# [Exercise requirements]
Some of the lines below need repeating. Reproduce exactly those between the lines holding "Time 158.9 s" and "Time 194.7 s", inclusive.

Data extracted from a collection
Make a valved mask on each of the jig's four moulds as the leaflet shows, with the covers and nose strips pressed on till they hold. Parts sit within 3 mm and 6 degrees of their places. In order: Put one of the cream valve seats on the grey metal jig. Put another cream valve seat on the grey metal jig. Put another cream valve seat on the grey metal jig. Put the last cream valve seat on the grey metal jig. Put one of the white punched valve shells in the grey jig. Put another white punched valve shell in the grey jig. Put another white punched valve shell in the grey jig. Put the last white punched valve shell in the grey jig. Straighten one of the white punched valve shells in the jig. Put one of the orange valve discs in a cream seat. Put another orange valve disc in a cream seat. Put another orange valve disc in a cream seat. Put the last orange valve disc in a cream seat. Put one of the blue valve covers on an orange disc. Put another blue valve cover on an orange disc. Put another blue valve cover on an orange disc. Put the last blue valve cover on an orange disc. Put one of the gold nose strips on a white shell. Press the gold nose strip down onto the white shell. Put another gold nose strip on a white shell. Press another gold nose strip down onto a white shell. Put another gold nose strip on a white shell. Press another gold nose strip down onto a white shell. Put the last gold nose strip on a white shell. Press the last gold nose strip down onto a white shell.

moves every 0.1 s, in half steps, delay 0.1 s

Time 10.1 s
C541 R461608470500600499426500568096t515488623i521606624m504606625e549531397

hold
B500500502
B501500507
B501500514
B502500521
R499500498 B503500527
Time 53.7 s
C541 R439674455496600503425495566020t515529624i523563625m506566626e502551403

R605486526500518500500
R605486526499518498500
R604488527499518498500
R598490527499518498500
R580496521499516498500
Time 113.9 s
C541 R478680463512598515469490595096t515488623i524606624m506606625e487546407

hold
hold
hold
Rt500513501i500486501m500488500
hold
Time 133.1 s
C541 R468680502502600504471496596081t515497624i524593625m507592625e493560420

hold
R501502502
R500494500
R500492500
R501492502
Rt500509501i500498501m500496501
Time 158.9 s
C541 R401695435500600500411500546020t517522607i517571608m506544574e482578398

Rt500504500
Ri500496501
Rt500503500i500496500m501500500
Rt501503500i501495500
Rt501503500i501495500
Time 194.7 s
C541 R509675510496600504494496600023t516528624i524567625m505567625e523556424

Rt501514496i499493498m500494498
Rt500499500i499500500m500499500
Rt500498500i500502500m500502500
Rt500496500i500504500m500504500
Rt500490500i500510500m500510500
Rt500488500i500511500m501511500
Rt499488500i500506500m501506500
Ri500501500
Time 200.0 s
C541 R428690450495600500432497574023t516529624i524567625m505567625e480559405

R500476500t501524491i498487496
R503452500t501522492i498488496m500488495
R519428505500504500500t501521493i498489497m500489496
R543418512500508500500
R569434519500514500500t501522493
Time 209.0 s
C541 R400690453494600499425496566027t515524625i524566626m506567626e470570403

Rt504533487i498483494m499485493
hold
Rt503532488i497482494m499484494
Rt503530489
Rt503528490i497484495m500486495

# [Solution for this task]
Time 158.9 s
C541 R401695435500600500411500546020t517522607i517571608m506544574e482578398

Rt500504500
Ri500496501
Rt500503500i500496500m501500500
Rt501503500i501495500
Rt501503500i501495500
Time 194.7 s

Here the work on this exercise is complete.